Air Quality Sensing and
Neighborhood Health Analysis
Tools: Kepler.gl/Mapbox, Python(pandas, numpy, seaborn), R, sklearn, Tableau,
Data sources: Array of Things (28 Million+ samples taken in October 2019), Chicago Health Atlas (2017 data), Walkscore.com API
Overview
This research examines the relationship between walkability, pollutant concentrations and zip code demographics (median area income, asthma related hospital visits for individuals under 18 years old) in Chicago. The analysis focuses on answering the following questions:
Do more walkable areas have different pollutant levels than less walkable areas?
Is median area income an indicator of community health and asthma related hospital visits?
How do pollutant levels vary by time of day and location?
Are there differences in the ozone levels between weekdays and weekends?
This analysis looks at a range of air quality sensors recorded by Array of Things and focuses a more in depth analysis on ozone concentration. ‘Ozone is one of the six common air pollutants identified in the Clean Air Act...It is created by chemical reactions between oxides of nitrogen (NOx) and volatile organic compounds (VOC). This happens when pollutants emitted by cars, power plants, industrial boilers, refineries, chemical plants, and other sources chemically react in the presence of sunlight’(EPA). Of the pollutants measured by AoT, Ozone was among the highest compared to the National max 8 hour average parts per million. In additional to negative environmental effects, ‘Breathing ozone can trigger a variety of health problems.’ (EPA)
Methods
Step 1 - Data Collection: Requests were made to the Walk Score (WS) API inputting the required parameters (URL address, lat+long, API key) based on the available coordinates from Array of Things (AoT), which was acquired off the project’s website. Demographic data was acquired from Chicago Health Atlas.

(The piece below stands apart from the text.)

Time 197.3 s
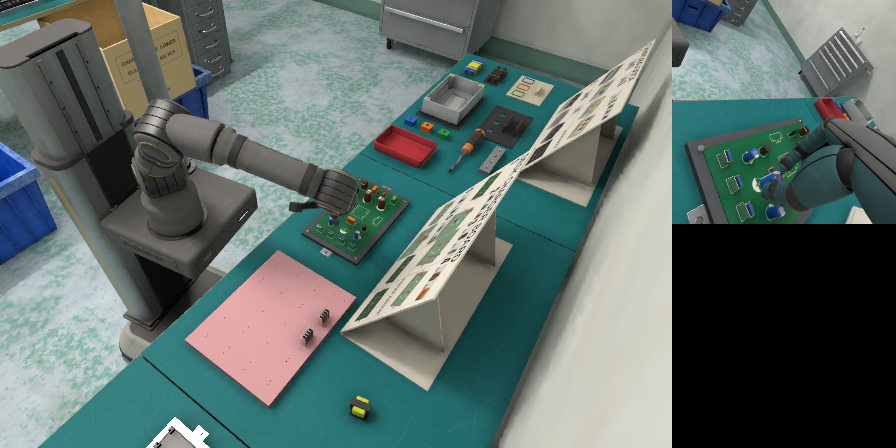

Step 2 - Data Wrangling: Two separate analyses were conducted using R and python. The WS, AoT, Chicago Health Atlas and shapefile data were all joined into one table based on common lat/lon/zipcode values. Walkability groups were created based on walk scores based on a normal distribution. For some analytical methods, values were normalized with a z-score.

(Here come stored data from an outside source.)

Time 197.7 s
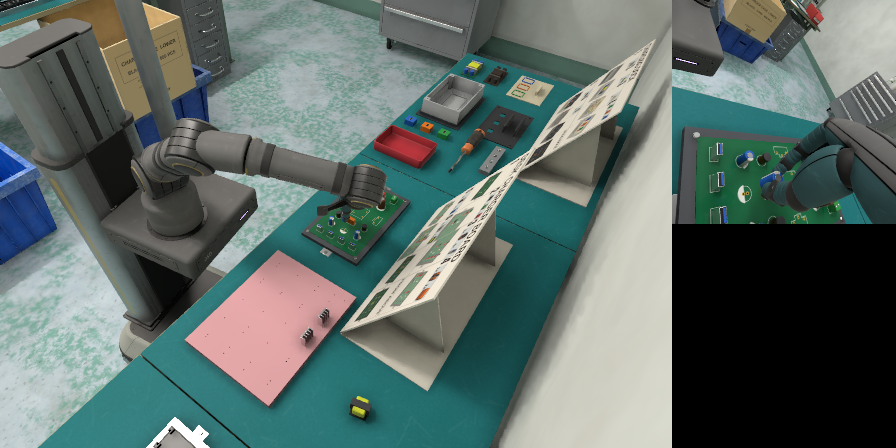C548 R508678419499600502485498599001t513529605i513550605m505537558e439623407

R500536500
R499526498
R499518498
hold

Step 3 - Data Exploration and Visualizations: A normalized correlation matrix, box plots, line graphs, scatter plots and spatial maps were produced to address the aforementioned questions. Additionally, a k-means cluster was produced (not included here) to reveal similarities between different zip codes.
Data Sample
+
Exploratory Data Analysis
Crude Rate by Zip Code
Median Income by Zip Code
Ozone Concentrations in Chicago as Measure by Array of Things Sensors
Sample Context
Initial analysis conducted with Jen Foran
Next Steps:
AoT has introduced car and pedestrian sensors into their nodes, however, they are not yet calibrated/active as of this writing. This additional dataset would be insightful for understanding both walkability and car emissions.
This analysis was limited to 28 million entries and 16 nodes. A broader time frame with more entries could potentially result in additional insights.
The 16 available nodes with air quality data captured a limited number of zip codes. As additional node data becomes available we will be able to see a bigger picture of demographic trends.
Key Takeaway: There is a clear correlation between the median area income and asthma related hospital visits. Of the zip codes analysed, South East Chicago revealed areas with lower incomes and higher hospital visits. These areas also revealed pollutant concentrations that sustained over a longer period of time, although there is no clear correlation between ozone levels and hospitalizations. Additional nodes/zipcodes should be included in future analyses as data becomes available in order to verify these initial findings.